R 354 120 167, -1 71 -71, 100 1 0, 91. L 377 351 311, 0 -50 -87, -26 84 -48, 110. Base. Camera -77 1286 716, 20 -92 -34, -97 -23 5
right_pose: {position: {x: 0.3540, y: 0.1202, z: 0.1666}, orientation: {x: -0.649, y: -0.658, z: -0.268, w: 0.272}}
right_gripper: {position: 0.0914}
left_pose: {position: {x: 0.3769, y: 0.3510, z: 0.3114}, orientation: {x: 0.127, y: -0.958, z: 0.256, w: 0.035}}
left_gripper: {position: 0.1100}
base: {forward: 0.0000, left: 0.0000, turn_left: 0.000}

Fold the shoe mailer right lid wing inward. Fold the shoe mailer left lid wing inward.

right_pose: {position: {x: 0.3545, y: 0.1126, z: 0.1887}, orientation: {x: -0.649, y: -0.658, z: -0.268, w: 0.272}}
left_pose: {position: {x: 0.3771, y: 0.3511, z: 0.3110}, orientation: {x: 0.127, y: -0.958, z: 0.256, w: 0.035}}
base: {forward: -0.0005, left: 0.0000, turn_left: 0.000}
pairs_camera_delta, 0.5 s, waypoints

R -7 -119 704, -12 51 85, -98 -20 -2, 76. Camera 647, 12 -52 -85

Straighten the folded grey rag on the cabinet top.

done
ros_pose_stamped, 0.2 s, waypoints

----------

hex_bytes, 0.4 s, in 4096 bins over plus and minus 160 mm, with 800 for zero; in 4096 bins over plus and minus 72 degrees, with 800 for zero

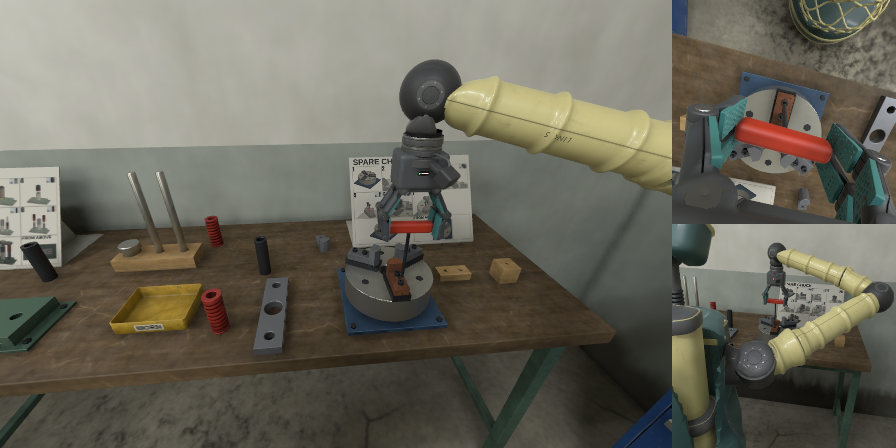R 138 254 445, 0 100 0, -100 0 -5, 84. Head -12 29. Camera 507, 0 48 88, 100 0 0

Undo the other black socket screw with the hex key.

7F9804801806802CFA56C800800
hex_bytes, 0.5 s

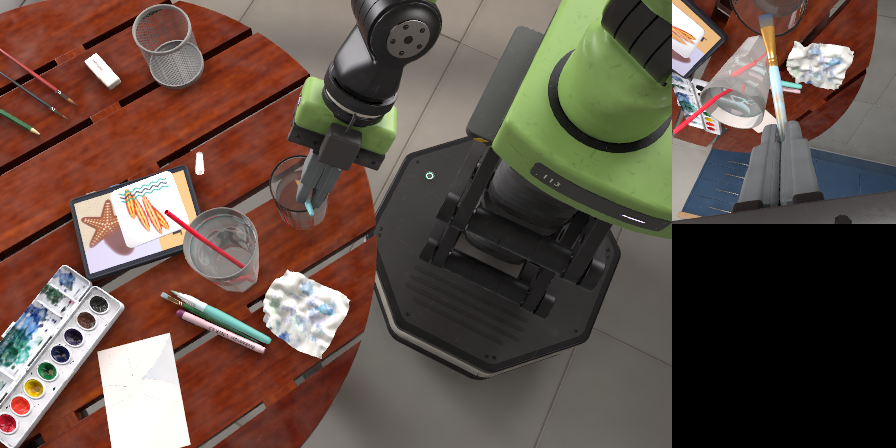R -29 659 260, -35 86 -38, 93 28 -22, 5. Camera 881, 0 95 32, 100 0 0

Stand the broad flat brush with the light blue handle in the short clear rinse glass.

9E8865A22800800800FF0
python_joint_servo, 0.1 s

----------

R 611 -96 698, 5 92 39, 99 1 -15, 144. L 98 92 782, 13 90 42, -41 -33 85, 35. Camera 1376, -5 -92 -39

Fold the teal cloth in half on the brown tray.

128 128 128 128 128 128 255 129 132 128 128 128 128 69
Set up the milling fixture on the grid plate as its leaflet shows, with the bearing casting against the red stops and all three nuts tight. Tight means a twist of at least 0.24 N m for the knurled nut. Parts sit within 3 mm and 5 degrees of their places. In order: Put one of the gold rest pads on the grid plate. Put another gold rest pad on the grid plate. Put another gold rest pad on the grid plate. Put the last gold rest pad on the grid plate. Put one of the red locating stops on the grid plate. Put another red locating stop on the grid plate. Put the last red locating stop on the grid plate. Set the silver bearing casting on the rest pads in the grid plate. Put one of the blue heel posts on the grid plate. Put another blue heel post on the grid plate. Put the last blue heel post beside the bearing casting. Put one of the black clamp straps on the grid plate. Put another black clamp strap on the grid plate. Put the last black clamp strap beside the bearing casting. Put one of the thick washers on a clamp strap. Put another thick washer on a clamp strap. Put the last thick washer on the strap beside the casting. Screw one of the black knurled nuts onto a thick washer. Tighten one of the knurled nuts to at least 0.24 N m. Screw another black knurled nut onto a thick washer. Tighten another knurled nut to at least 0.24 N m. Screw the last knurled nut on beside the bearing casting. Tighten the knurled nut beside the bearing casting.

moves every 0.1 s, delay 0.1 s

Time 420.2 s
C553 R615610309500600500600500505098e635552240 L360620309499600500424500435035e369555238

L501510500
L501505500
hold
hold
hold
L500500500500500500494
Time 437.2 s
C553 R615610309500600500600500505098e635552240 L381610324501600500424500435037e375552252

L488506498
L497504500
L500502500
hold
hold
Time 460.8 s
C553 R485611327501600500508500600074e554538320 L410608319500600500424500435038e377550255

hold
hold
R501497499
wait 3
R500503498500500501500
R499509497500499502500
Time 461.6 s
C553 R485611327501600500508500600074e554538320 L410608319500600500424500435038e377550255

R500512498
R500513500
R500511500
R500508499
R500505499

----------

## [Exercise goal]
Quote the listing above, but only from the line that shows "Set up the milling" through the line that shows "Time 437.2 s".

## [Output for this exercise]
Set up the milling fixture on the grid plate as its leaflet shows, with the bearing casting against the red stops and all three nuts tight. Tight means a twist of at least 0.24 N m for the knurled nut. Parts sit within 3 mm and 5 degrees of their places. In order: Put one of the gold rest pads on the grid plate. Put another gold rest pad on the grid plate. Put another gold rest pad on the grid plate. Put the last gold rest pad on the grid plate. Put one of the red locating stops on the grid plate. Put another red locating stop on the grid plate. Put the last red locating stop on the grid plate. Set the silver bearing casting on the rest pads in the grid plate. Put one of the blue heel posts on the grid plate. Put another blue heel post on the grid plate. Put the last blue heel post beside the bearing casting. Put one of the black clamp straps on the grid plate. Put another black clamp strap on the grid plate. Put the last black clamp strap beside the bearing casting. Put one of the thick washers on a clamp strap. Put another thick washer on a clamp strap. Put the last thick washer on the strap beside the casting. Screw one of the black knurled nuts onto a thick washer. Tighten one of the knurled nuts to at least 0.24 N m. Screw another black knurled nut onto a thick washer. Tighten another knurled nut to at least 0.24 N m. Screw the last knurled nut on beside the bearing casting. Tighten the knurled nut beside the bearing casting.

moves every 0.1 s, delay 0.1 s

Time 420.2 s
C553 R615610309500600500600500505098e635552240 L360620309499600500424500435035e369555238

L501510500
L501505500
hold
hold
hold
L500500500500500500494
Time 437.2 s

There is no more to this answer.